Он хохотнул и снова достал узел.
Девушка, которая сидела рядом с Волковым, подняла голову и открыла глаза. Ее лицо недоуменно повернулось в сторону мужика и обиженно нахмурилось. Она снова закрыла глаза – казалось, хлопнула дверью и ушла, чтобы не оставаться вместе с ним. Но что-то заставило ее вернуться. Когда Волков повернулся к ней, она, вздохнув, молча смотрела перед собой, и этот вздох, как звук открываемой двери, снова вернул ее на прежнее место.

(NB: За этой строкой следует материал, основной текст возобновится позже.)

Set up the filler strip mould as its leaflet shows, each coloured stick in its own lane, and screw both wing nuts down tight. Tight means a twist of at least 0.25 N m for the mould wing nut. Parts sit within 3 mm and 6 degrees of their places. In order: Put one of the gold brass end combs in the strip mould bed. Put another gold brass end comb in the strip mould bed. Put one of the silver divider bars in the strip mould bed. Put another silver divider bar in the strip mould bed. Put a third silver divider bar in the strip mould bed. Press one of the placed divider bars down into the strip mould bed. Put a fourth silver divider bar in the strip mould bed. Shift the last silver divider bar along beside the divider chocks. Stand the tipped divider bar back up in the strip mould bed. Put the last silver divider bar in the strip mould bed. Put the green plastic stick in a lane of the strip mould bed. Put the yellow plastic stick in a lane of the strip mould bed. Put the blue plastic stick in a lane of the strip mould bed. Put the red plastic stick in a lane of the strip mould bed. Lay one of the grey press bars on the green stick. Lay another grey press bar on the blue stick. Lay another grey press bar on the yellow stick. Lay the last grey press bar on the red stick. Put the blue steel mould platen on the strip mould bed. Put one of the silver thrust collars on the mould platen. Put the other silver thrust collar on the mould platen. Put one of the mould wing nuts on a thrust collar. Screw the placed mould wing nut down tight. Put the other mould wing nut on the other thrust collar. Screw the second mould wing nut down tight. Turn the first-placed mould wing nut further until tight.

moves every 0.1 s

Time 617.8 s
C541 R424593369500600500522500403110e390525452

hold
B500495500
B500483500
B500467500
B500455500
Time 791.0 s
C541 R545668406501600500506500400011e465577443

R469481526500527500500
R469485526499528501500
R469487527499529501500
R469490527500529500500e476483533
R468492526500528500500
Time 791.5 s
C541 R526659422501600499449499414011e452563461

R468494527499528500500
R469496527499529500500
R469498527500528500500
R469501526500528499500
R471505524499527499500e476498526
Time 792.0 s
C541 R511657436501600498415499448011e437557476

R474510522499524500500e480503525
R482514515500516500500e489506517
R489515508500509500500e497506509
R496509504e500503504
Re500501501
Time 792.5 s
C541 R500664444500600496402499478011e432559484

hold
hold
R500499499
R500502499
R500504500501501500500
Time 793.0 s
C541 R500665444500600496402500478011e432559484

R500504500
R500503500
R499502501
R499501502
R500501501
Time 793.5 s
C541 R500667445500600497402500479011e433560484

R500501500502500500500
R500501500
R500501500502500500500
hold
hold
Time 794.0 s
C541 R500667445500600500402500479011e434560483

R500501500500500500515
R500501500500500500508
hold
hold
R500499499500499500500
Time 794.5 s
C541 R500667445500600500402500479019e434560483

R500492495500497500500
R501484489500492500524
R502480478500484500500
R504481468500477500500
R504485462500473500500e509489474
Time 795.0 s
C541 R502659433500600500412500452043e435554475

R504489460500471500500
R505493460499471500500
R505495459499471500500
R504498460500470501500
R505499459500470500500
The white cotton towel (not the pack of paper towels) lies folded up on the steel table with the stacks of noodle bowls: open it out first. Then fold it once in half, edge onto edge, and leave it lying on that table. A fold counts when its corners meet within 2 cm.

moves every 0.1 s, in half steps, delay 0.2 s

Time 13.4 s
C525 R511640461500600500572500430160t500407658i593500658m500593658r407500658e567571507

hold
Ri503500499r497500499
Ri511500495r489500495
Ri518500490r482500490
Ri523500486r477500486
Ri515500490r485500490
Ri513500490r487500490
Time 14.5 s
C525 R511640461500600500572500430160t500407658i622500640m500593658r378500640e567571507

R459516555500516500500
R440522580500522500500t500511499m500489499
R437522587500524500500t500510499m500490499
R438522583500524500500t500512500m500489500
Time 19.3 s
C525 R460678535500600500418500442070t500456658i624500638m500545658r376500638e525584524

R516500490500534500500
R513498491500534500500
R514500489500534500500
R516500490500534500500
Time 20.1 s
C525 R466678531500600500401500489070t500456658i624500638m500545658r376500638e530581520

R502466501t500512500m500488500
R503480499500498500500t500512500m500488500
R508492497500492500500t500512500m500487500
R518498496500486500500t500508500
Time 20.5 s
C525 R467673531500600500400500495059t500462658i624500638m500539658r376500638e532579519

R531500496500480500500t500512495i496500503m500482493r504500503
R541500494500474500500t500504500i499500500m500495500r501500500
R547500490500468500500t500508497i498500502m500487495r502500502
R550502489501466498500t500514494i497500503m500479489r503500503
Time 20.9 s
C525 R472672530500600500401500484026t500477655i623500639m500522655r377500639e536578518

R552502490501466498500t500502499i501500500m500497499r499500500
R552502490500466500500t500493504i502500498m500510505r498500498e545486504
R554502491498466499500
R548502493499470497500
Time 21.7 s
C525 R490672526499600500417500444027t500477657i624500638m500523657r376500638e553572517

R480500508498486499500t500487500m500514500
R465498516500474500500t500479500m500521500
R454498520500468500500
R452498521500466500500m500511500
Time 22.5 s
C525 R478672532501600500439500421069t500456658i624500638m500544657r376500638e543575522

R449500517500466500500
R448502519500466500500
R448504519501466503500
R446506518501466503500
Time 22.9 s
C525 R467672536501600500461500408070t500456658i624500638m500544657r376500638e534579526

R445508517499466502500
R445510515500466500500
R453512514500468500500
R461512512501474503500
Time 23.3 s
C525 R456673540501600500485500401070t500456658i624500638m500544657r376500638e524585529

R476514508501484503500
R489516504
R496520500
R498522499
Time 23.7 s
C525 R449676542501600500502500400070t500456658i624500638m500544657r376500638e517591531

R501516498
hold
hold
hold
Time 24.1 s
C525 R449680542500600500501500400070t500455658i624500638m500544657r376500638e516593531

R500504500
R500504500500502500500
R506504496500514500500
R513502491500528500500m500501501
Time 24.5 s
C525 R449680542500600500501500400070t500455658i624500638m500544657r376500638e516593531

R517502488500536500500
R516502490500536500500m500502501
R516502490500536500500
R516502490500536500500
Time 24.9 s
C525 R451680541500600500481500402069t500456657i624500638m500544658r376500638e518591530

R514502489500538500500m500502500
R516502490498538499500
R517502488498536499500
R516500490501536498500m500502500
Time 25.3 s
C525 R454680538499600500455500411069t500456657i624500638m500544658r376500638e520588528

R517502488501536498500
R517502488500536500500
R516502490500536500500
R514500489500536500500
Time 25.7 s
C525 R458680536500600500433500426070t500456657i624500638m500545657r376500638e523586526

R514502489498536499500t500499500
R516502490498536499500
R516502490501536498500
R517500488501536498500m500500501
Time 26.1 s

– Не спится? – вполголоса спросил Волков.
– Разве тут уснешь? – обиженно сказала она.
– Ничего, вы днем отоспитесь.
– Конечно, отосплюсь. А все равно спать хочется.
– А ваша подруга спит.
– Ага, она спит, – сказала девушка и, слабо улыбнувшись, взглянула на Волкова.
– Что вы завтра будете делать? – спросил он.
– Не знаю.
– А я знаю.
– Вы все знаете.
– Да, – сказал он.
– А что я завтра буду делать?
– Вы пойдете по вашим деревянным тротуарам от самого вокзала до самой РТС.